Thursday, October 06, 2005

A moment of silence, please.


Ok, so it's taken me a week to get around to this, but RIP Michael Vaughn. And screw you, Bennifer Affleck-- not only did you have him killed off just because your boyfriend didn't like you working with your ex, you had him riddled with machine gun bullets and then couldn't even work up some tears at his death bed or at his funeral. That's cold, Jen. Cold. I mean, I'm not a fanatic or anything, but the thought of watching a bloated Sydney Bristow trot around in flats all season, sans Vartan, just doesn't really appeal. Alias is dead to me. Time to heal and move on.

Some new contenders for my TV love this season:


Prison Break

Hot guys behind bars. Well, only one hot guy, really, but he's extremely hot, so that makes up for it. Granted, his romantic interest is a 300 pound guy named Candy*, but still. Hot.




Kitchen Confidential

The triple threat of hotness:

Bradley Cooper- the hottie whose hotness was never fully realized because he was living under the shadow of Michael Vartan on Alias for so long. Spread your wings and fly, B.

British fuck-all hottie (Owain Yeoman) - This is the guys that my girlfriends and I are looking for when we go out on the town on clean sheet night. In case you were wondering.

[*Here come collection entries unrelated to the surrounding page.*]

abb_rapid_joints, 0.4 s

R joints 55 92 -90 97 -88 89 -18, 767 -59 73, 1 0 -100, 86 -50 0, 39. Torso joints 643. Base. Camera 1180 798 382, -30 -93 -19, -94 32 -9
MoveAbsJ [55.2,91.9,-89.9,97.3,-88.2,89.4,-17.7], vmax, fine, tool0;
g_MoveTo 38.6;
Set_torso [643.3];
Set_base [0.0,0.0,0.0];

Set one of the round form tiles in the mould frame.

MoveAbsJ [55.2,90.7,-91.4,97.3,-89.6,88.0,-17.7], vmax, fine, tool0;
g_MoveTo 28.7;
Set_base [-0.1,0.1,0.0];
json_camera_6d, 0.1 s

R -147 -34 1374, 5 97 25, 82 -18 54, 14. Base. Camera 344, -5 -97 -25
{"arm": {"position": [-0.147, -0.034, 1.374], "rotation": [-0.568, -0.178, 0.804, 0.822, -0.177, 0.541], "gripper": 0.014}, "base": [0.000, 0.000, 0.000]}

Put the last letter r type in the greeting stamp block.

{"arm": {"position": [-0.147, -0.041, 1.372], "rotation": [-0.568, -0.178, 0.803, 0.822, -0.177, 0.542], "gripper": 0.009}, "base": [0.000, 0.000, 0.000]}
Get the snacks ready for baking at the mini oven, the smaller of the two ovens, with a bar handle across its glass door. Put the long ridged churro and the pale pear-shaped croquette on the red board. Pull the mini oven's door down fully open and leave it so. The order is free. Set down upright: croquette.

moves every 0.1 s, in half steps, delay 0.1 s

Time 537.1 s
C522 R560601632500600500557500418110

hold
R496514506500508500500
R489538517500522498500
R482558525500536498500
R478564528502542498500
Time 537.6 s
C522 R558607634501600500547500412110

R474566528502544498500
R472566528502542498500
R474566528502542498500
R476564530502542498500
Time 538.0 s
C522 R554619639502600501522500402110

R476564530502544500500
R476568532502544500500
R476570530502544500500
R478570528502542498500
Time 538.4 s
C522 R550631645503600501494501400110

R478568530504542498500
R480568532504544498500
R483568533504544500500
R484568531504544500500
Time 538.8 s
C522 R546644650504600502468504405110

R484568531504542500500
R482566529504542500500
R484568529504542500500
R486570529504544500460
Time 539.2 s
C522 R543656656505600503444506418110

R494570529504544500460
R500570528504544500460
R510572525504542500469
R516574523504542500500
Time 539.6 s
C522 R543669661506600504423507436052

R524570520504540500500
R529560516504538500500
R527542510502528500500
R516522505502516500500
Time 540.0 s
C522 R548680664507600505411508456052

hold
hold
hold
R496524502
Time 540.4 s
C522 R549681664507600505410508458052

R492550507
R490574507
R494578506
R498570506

Asian hottie (John Cho) - Ok, so Cho is not particularly hot, especially in this cast of heavyweights but after Harold and Kumar I kinda have a soft spot for him. Update: Since the original draft of this post, Cho has disappeared from the show. Not sure what happened here, but the Asian nation should rally to bring him back. There are already very few Asians on primetime, in fact I can't think of one. Bullshit, really.



Add to that Entourage, which I have to watch on DVD because my free cable doesn't come with HBO. Entourage is my replacement for Sex and the City, now that SATC is RIP. It's basically the same thing- people with a lot more money than me living a glamorous lifestyle that I could never hope to attain. Just replace the rubber dildos with a Jewish dildo (Jeremy Piven), and there you are.

So there you go. See, Alias, I never really needed you anyway. Plenty of other fish in the sea.

* I kid about Candy, but he does have to do a fair amount of cock blocking, if you know what I mean.

4 Comments:

At 3:19 PM, Blogger stefbot said...

You watch too much TV, kid.

 
At 4:33 PM, Blogger Jess said...

Um, whatever little miss sit and watch 6 hours of Spongebob Squarepants in one sitting...

Besides, TV is good for you. It raised me, and look how good I turned out!

 
At 11:30 AM, Anonymous Anonymous said...

and the sad thing is, is that one out of the 3 shows you mentioned may be RIP. There are rumors that Fox may ax both KC and Arrested Development--rest of their season would appear on DVD with "lost episodes". John Cho may have feared this and bailed to go and finish the sequel to Harold and Kumar which in fact is a reality. Forget who told me this little tidbit but they said they were in Amsterdam wither now or recently putting the finishing touches on this masterpiece.

 
At 4:54 PM, Blogger Jess said...

mab- I can't believe they would cancel Arrested Development. Isn't it one of their most popular shows? Doesn't it win tons of Emmy's, or whatever the hell it is that TV shows win? Charlize Theron was just on the show, ferchrissakes.